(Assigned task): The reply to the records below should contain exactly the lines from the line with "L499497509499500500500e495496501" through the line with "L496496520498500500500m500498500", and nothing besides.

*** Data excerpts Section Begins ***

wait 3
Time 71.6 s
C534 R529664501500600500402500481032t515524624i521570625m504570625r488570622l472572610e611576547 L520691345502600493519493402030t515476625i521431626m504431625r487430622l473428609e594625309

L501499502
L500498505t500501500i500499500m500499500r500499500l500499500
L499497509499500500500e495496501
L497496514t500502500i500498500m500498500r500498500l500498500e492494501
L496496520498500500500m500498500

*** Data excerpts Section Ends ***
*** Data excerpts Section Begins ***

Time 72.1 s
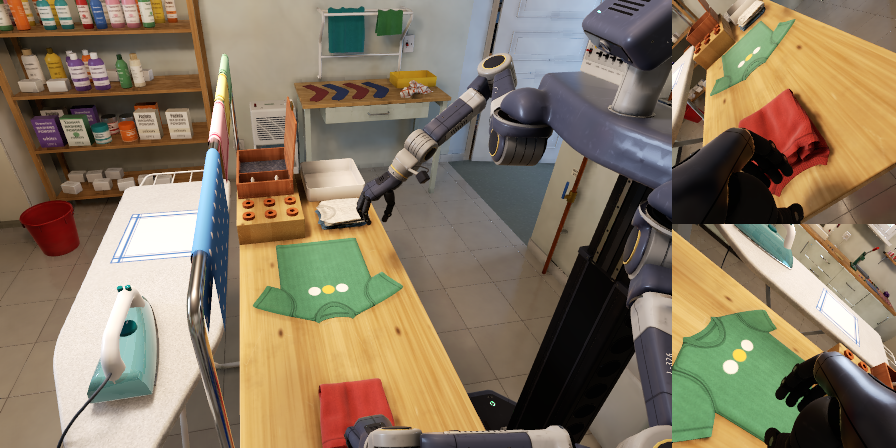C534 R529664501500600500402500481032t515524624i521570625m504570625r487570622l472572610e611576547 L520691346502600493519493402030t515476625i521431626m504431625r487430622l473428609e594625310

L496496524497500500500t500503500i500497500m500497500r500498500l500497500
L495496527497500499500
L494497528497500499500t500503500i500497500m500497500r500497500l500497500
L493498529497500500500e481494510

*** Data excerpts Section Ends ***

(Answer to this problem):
L499497509499500500500e495496501
L497496514t500502500i500498500m500498500r500498500l500498500e492494501
L496496520498500500500m500498500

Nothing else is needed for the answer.